The latest data from Yahoo Finance shows that certificates of deposit (CDs) are now offering up to a 4.10 % annual percentage yield (APY). For a retail investor, that’s a tidy return on a fully insured deposit, especially when compared to the daily swings that Bitcoin and Ethereum experience. With BTC trading at $62,534 and ETH at $1,758, both assets have moved up about 0.8 % over the past 24 hours, suggesting a modestly bullish trend but still far from the stability a CD provides.
In a market that the Fear‑Greed Index labels as “Extreme Fear,” many traders are looking for a safe harbor. A 4 % return on a CD can be an attractive alternative to holding volatile crypto, particularly when the risk of a sudden downturn looms. While crypto can deliver higher upside, the payoff comes with the possibility of sharp losses, something a CD sidesteps entirely.

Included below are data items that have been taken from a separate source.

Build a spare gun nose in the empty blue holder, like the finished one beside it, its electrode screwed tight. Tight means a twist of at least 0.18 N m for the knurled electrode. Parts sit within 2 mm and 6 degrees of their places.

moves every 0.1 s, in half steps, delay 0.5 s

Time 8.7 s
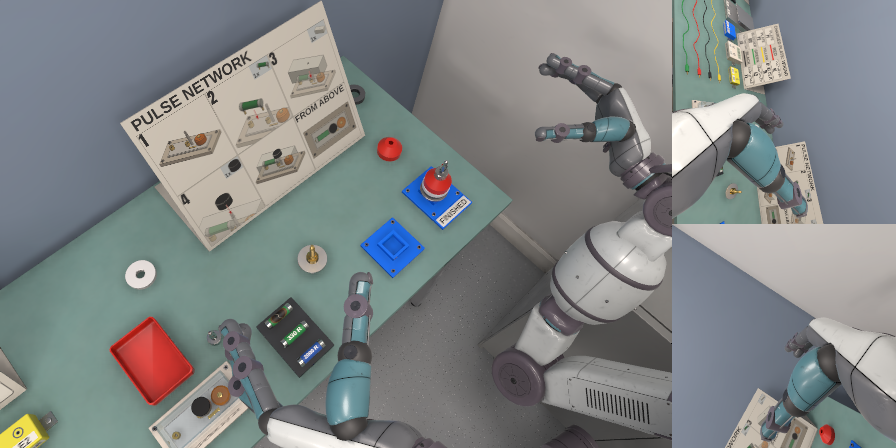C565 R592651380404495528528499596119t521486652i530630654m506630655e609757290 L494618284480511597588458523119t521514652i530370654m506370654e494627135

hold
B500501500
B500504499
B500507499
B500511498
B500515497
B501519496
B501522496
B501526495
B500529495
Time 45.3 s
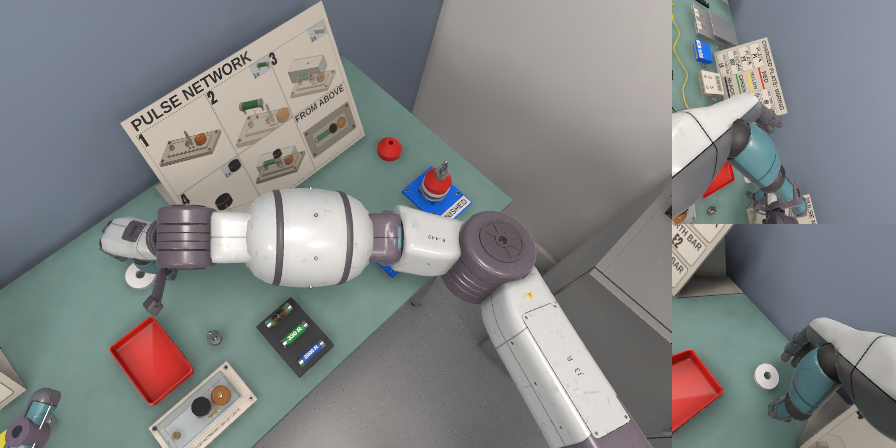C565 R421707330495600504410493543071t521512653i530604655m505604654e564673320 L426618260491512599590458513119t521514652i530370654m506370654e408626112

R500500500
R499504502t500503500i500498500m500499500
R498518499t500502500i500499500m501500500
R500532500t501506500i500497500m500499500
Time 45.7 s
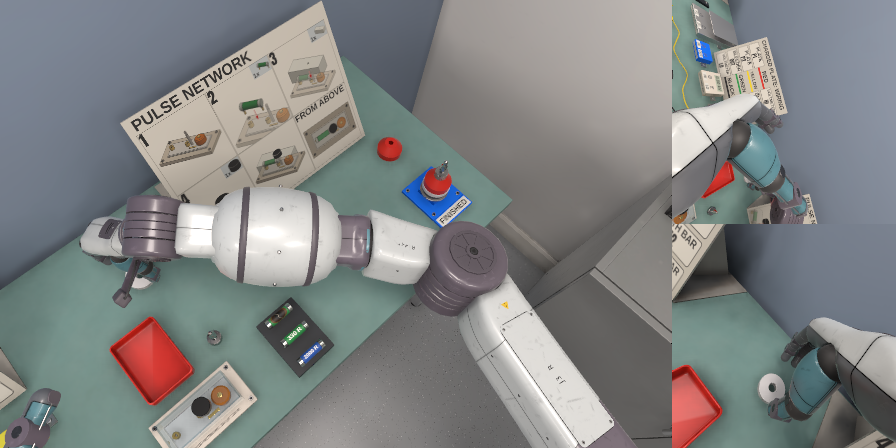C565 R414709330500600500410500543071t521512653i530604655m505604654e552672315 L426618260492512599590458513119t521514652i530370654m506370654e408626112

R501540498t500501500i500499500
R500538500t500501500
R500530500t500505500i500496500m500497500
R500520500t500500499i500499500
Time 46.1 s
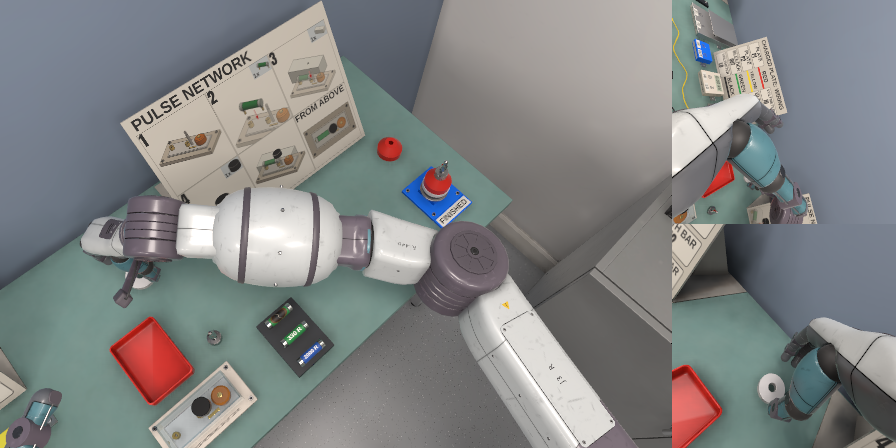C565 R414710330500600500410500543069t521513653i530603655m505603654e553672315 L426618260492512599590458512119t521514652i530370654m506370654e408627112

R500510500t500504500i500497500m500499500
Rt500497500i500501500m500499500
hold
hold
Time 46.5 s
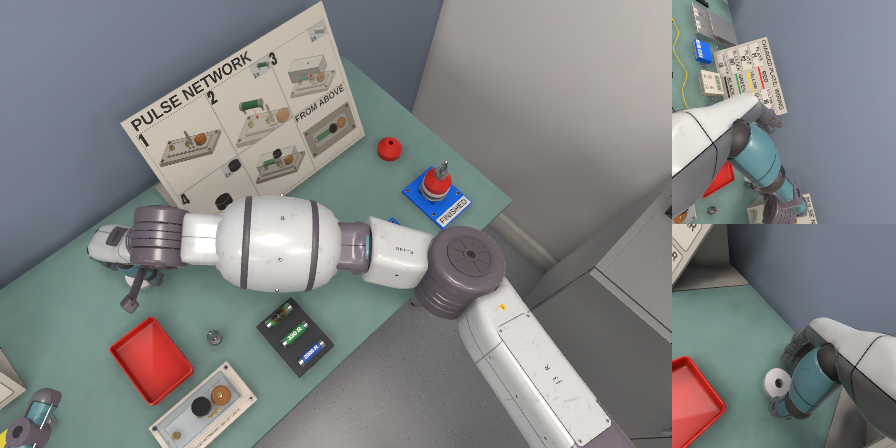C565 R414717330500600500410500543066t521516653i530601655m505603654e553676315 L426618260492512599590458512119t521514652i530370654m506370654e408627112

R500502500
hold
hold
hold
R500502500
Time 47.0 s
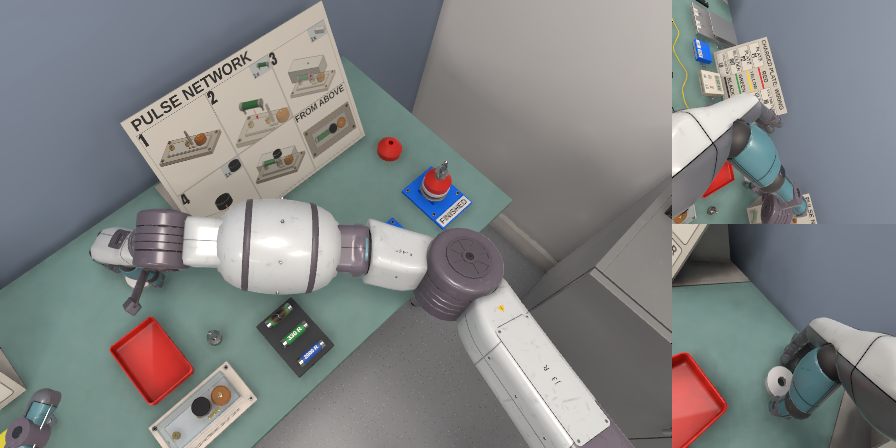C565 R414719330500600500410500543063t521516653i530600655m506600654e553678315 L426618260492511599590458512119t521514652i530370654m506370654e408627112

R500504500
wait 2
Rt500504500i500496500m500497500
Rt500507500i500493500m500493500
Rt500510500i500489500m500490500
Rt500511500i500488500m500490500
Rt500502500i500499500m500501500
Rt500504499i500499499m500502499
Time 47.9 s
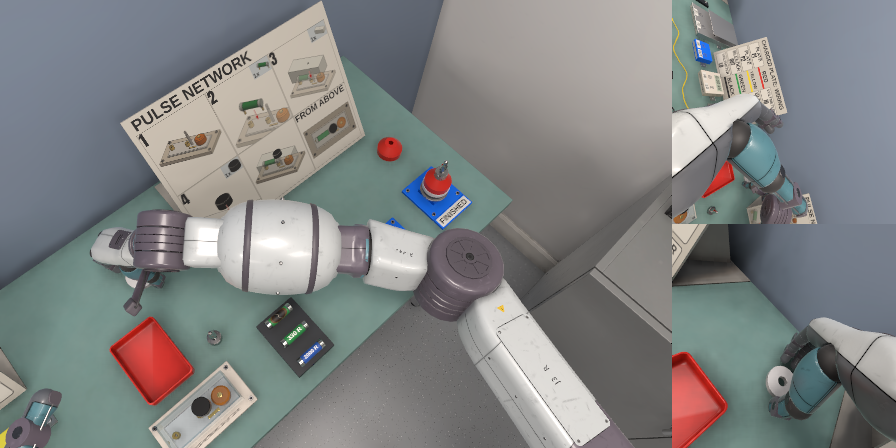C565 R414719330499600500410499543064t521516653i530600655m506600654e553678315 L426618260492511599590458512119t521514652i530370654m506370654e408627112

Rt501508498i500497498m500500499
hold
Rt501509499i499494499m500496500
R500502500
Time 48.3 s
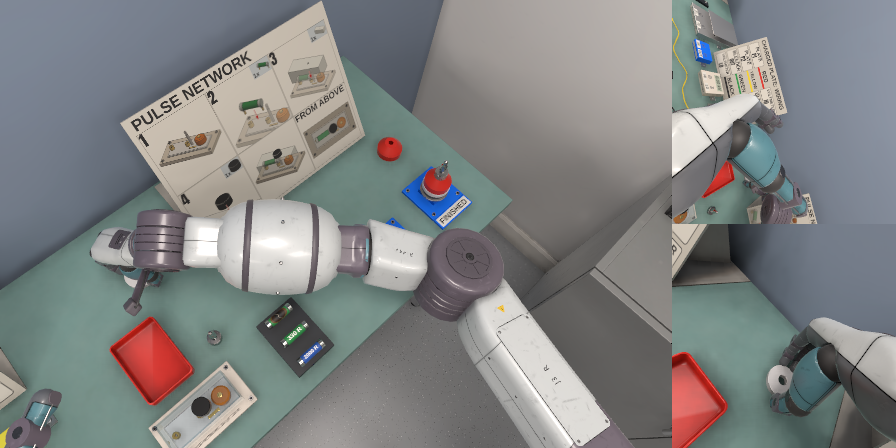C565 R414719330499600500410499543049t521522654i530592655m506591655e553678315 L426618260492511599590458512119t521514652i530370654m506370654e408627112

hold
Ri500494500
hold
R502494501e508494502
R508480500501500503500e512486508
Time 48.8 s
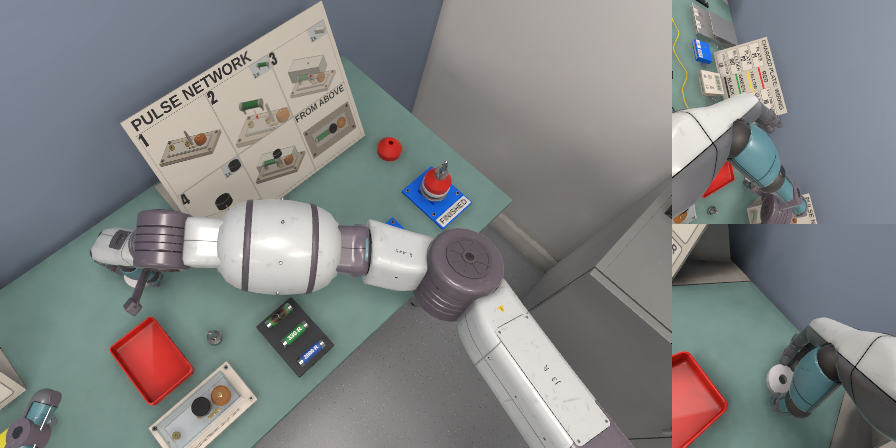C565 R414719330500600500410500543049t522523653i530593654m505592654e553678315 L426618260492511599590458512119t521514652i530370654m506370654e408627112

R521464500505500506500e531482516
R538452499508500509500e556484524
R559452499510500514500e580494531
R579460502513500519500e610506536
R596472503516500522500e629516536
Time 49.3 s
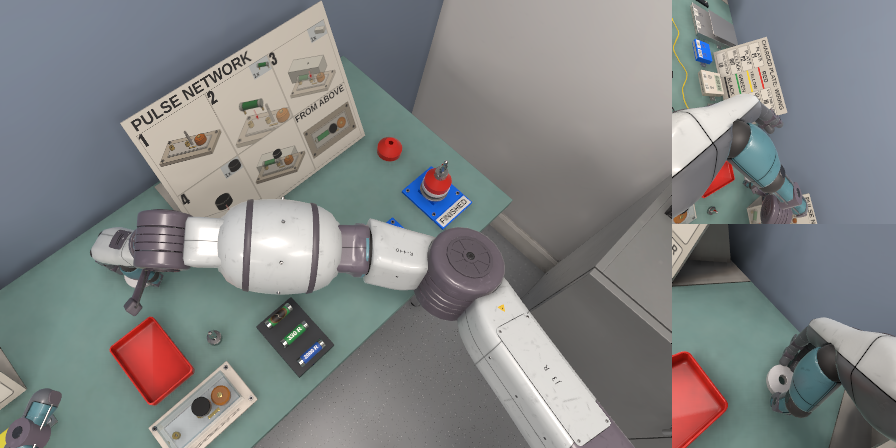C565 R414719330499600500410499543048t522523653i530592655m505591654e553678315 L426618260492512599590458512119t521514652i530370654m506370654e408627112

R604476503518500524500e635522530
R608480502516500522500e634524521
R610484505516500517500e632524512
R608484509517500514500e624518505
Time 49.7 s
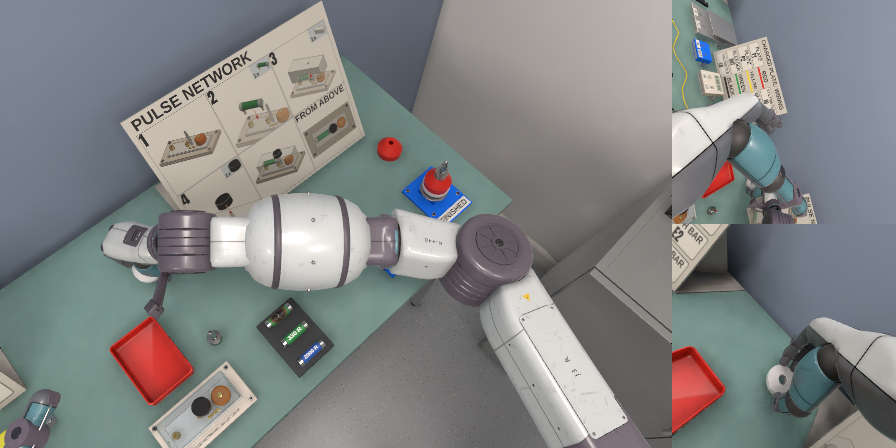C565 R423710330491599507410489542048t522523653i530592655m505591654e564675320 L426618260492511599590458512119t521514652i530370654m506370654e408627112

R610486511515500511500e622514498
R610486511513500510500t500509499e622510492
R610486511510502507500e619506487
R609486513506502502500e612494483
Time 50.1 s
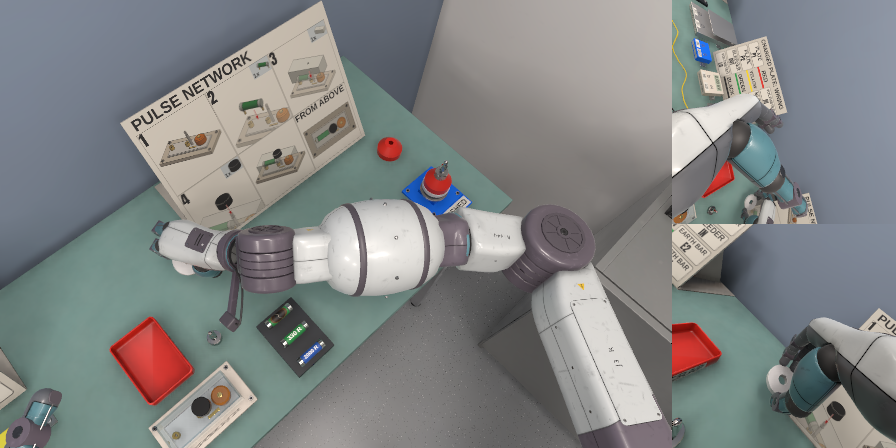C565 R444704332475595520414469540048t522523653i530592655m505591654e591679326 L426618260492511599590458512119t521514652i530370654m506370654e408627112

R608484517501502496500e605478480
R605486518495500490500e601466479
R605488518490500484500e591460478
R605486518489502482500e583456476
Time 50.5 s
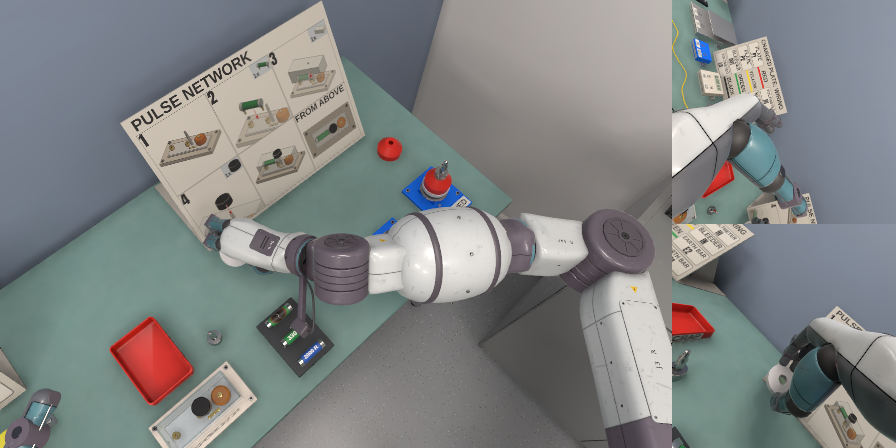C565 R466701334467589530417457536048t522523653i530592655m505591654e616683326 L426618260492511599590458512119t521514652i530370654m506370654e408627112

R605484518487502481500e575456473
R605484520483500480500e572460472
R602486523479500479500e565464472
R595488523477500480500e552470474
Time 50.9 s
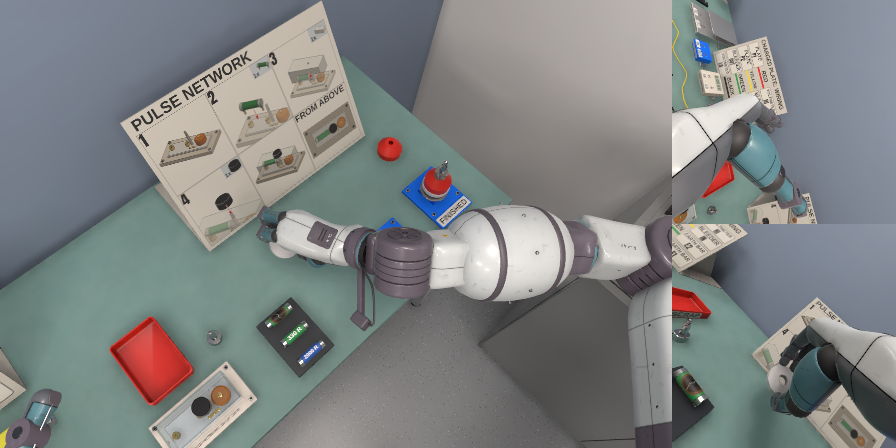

Looking ahead, the conversation around real‑world assets (RWA) and liquidity is gaining traction. Kevin Yunai’s call for platforms to unlock $320 billion in RWA markets could reshape how investors view asset-backed tokens, potentially influencing risk appetite. Meanwhile, Ethereum’s eye toward a $2 000 price point—despite recent whale dumps—signals that retail sentiment might be shifting. These developments, coupled with the steady CD rates, give retail investors a clear set of options: stay in crypto for high‑risk, high‑reward potential, or lock in a reliable yield with a CD while the market remains uncertain.